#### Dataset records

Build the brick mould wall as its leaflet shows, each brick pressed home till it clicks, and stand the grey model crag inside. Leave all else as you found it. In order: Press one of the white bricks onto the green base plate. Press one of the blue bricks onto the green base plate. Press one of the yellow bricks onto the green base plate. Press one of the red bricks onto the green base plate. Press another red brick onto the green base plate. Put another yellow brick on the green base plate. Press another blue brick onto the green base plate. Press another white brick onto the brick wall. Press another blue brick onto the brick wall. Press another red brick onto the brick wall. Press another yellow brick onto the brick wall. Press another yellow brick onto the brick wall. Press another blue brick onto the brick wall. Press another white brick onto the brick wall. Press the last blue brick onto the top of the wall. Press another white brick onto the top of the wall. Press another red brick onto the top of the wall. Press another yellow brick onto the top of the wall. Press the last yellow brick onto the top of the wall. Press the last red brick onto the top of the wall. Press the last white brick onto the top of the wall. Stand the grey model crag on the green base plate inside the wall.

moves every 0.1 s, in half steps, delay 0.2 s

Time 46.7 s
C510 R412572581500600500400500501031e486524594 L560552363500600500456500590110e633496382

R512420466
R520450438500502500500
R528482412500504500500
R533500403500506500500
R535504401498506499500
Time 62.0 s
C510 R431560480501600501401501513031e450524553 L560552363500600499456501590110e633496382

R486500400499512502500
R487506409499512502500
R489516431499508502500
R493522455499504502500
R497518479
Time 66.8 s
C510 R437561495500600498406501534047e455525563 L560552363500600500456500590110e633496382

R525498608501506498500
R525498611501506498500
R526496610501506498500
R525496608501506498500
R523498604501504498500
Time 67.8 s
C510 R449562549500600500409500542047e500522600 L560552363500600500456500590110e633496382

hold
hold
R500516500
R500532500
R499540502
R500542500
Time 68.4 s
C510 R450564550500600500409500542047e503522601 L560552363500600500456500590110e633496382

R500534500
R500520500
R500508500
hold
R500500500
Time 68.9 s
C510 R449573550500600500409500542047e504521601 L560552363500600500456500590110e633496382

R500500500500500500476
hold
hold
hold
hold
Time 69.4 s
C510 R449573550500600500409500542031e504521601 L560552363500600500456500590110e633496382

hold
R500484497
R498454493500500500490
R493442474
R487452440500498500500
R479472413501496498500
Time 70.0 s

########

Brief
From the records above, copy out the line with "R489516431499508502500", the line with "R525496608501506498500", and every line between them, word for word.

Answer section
R489516431499508502500
R493522455499504502500
R497518479
Time 66.8 s
C510 R437561495500600498406501534047e455525563 L560552363500600500456500590110e633496382

R525498608501506498500
R525498611501506498500
R526496610501506498500
R525496608501506498500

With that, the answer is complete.